Mowbray Park, Sunderland

9-10 August

The North East’s thriving music scene was superbly showcased at Sunderland’s Split Festival which goes from strength to strength and this year took place at Mowbray Park.

Saturday’s line up was headlined by Dizzee Rascal, who by all accounts was superb, while for me the highlight would doubtless have been the always brilliant Lake Poets.

It was Sunday I was able to attend however. This was a good choice musically but an awful one weather-wise, with rain pouring down most of the day. Thankfully two of the three stages were in marquees, although the crowd taking in the main stage were completely open to the elements.

Over the course of eight hours I caught 10 bands, many of them local and most of them excellent. Rushing to get out of the rain when I first arrived I dived into the stage three marquee in time to catch the final two songs of So What Robot, a high-powered guitar band all in suits and ties and sporting white guitars.

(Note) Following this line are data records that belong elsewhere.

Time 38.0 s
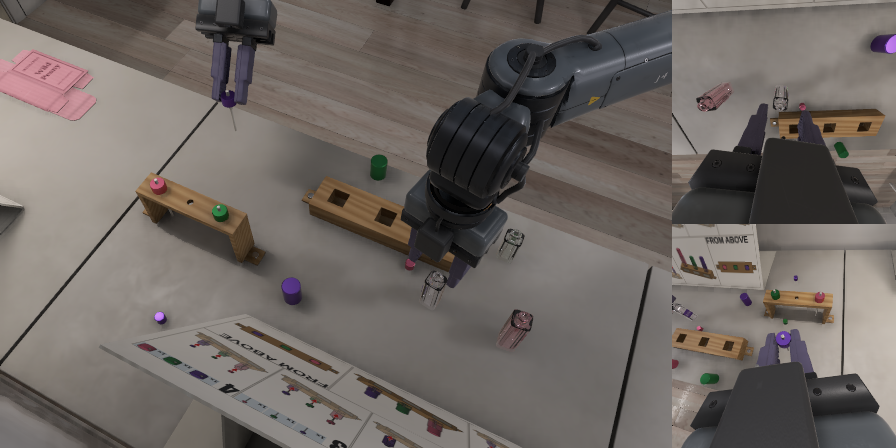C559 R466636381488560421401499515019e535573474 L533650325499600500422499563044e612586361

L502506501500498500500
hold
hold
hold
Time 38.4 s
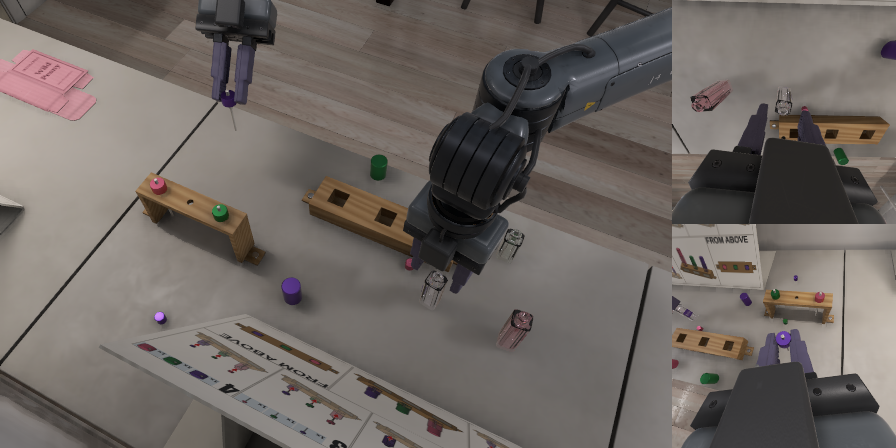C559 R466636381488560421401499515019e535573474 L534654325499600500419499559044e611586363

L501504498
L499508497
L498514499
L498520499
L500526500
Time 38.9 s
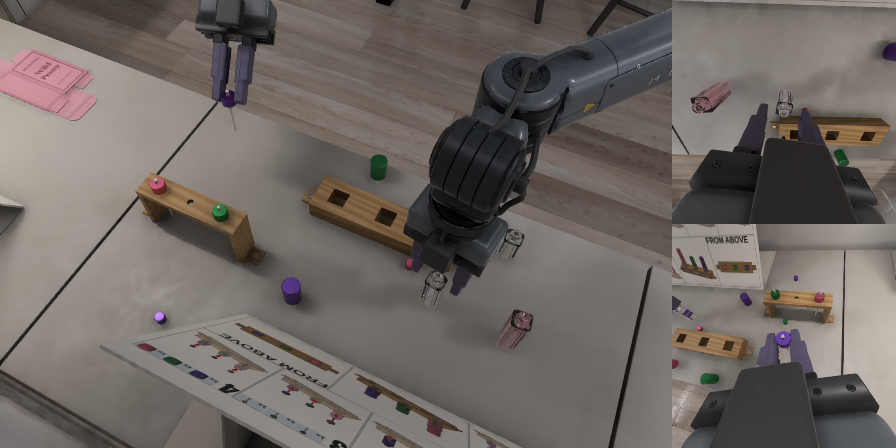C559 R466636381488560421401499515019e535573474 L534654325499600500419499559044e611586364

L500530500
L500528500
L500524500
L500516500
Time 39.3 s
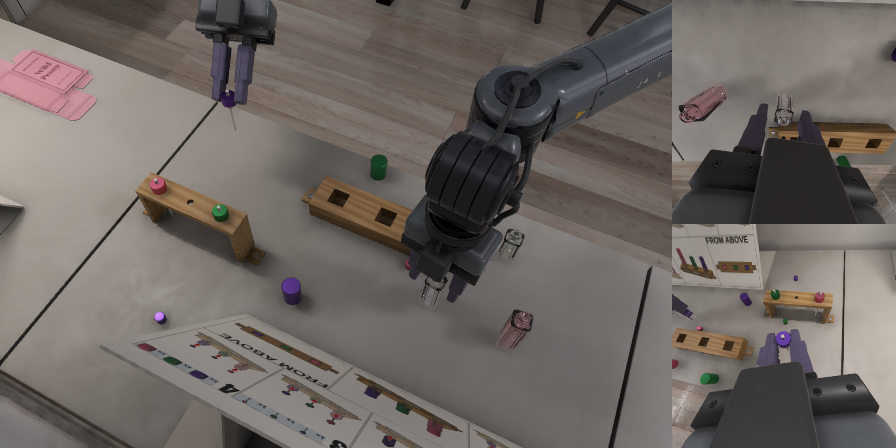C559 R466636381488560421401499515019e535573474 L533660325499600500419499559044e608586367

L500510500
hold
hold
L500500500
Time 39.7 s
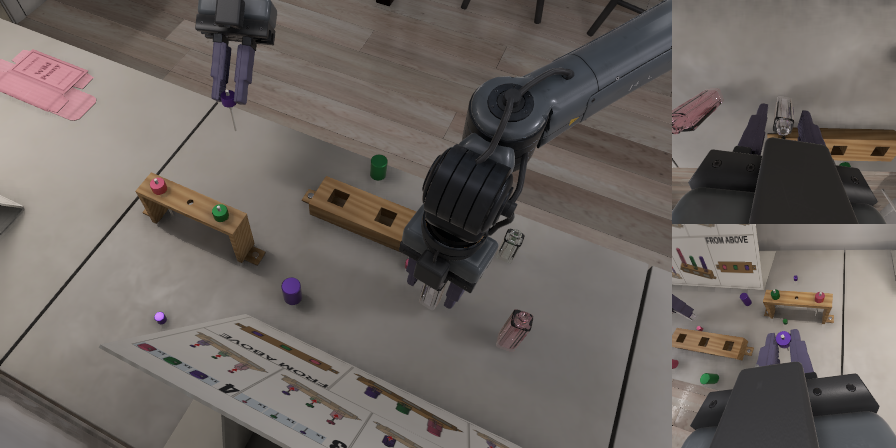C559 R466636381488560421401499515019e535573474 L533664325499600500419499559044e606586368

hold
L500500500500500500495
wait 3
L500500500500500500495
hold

Next up were three-piece Newcastle band Iceni, featuring dual lead vocals from two girl singers, their harmonies setting a high standard for the day. They were followed by Cohesion, an effervescent five-piece who seemed aptly named as their timing in segueing from one song to another was impressive.

Dashing from stage three to the main stage the highlight of the day was Lilliput, rain or no rain. Lilliput are another of this golden generation of Sunderland bands and, while as small as their name suggests at the moment, they are a class act if you enjoy carefully crafted songs full of harmonies and fine musicianship.

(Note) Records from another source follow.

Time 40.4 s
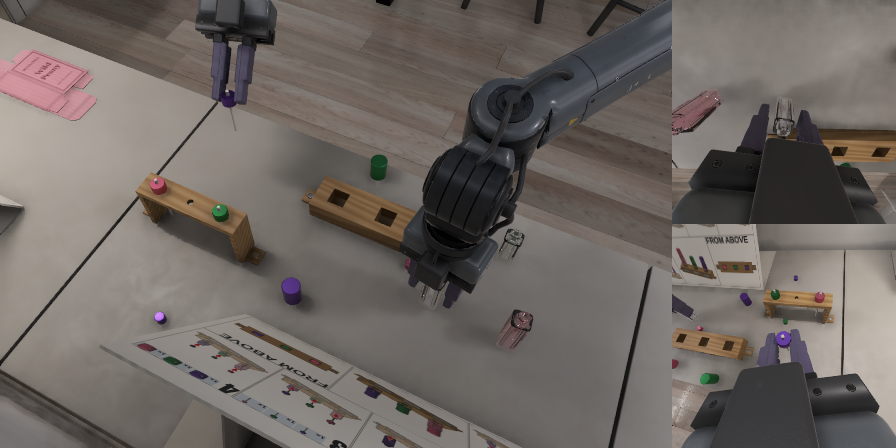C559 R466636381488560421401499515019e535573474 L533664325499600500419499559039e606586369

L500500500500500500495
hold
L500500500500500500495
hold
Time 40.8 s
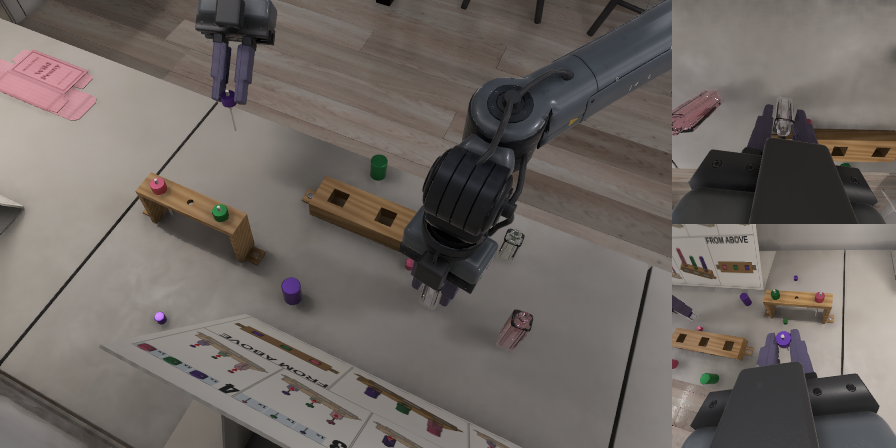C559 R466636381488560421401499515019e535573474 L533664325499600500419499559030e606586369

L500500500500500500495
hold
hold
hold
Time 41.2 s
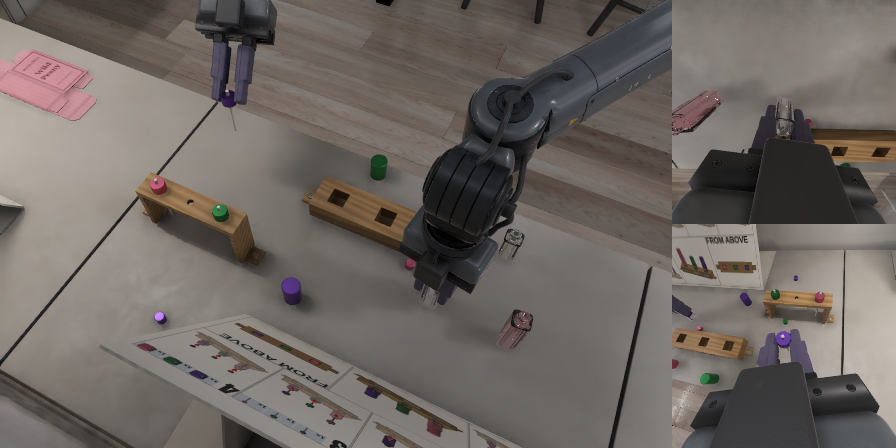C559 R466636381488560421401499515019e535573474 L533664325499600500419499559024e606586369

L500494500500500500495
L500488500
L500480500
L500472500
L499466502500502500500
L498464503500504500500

Back to stage three I caught some of Futurehead’s Barry Hyde’s piano-based set before taking in another local band in Frankie & The Heartstrings on the main stage. With a charismatic front man, Frankie & co were on top form before their home crowd.

Next up was a trip to stage two to see Glasgow band Twilight Sad who obviously take their name seriously as their light show left them in half-light. Cutting them short to head to the main stage, The Cribs delivered a driving hour-long set to delight their many followers.

One of the good things about a festival is there’s often a nice surprise. For me this was the final act on stage three: Symphonic Pictures. They were a local band I’d not previously heard of but they were really good with a quirky and apparently unintended ‘60s feel about them, not least though the occasional twangy Shadows sound to some of their songs.

Climaxing the festival and again highlighting the quality of music from the region were Newcastle band Maximo Park. They included some of the songs from their new album Too Much Information, playing to an enthusiastic crowd by performing the songs they’d just recorded in Sunderland. Maximo Park were on top form and sent the by now bedraggled crowd home contented if somewhat soggy.